Drug-specific clinical context for Casgevy: the labelled indication is sickle cell disease with recurrent vaso-occlusive crises and transfusion-dependent beta-thalassemia in patients 12 years and older. The relevant clinical-practice guideline body is American Society of Hematology (ASH) 2023 guidelines on sickle cell disease and transfusion-dependent thalassemia at ash.confex.com. Your treating physician of record makes the clinical decision; Reserve Meds is the coordination layer that clears the operational and regulatory barriers between the prescription and the delivered course.
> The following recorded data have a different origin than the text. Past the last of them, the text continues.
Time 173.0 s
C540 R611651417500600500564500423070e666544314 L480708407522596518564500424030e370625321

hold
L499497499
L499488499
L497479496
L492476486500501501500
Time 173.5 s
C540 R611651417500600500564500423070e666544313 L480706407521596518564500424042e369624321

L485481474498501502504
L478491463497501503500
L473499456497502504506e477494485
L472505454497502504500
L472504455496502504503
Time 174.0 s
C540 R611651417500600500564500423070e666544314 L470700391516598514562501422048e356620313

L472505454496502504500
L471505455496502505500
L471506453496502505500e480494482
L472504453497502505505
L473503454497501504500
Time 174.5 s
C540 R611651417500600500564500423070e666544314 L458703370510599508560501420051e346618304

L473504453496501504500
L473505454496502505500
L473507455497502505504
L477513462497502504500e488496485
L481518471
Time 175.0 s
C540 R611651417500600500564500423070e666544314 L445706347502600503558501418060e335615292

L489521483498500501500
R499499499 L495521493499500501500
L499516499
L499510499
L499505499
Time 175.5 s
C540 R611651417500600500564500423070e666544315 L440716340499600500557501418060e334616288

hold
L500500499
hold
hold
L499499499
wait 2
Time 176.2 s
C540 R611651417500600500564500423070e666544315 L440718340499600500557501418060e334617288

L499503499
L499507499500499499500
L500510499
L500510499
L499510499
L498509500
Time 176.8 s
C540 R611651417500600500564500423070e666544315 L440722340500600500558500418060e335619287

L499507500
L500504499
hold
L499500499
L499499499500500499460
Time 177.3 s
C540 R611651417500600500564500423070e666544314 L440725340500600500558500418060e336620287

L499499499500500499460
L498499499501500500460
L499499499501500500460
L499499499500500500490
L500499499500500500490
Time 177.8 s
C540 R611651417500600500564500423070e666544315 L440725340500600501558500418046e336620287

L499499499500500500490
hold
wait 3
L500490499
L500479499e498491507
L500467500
Recent regulatory and access news for Casgevy in United Arab Emirates, 2026
The Ministry of Health and Prevention (MOHAP) portal at mohap.gov.ae has not posted a Casgevy-specific listing on the publicly searchable locally registered medicines list at mohap.gov.ae/en/services/medicine-search as of 2026-06-04. The FDA Drug Safety Communications feed at fda.gov drug-safety-communications and the FDA Drug Shortages list at accessdata.fda.gov drugshortages have not registered a Casgevy-specific safety advisory or shortage signal over the most recent 12-month window. The FDA labelled indication remains sickle cell disease with recurrent vaso-occlusive crises and transfusion-dependent beta-thalassemia in patients 12 years and older (see the current label at accessdata.fda.gov). Vertex Pharmaceuticals in collaboration with CRISPR Therapeutics continues commercial supply per the FDA-labelled indication and the EMA marketing authorisation. The American Society of Hematology (ASH) 2023 guidelines on sickle cell disease and transfusion-dependent thalassemia guidance at ash.confex.com remains the relevant clinical-practice reference. Reserve Meds refreshes this snapshot per case at intake; the snapshot date governs.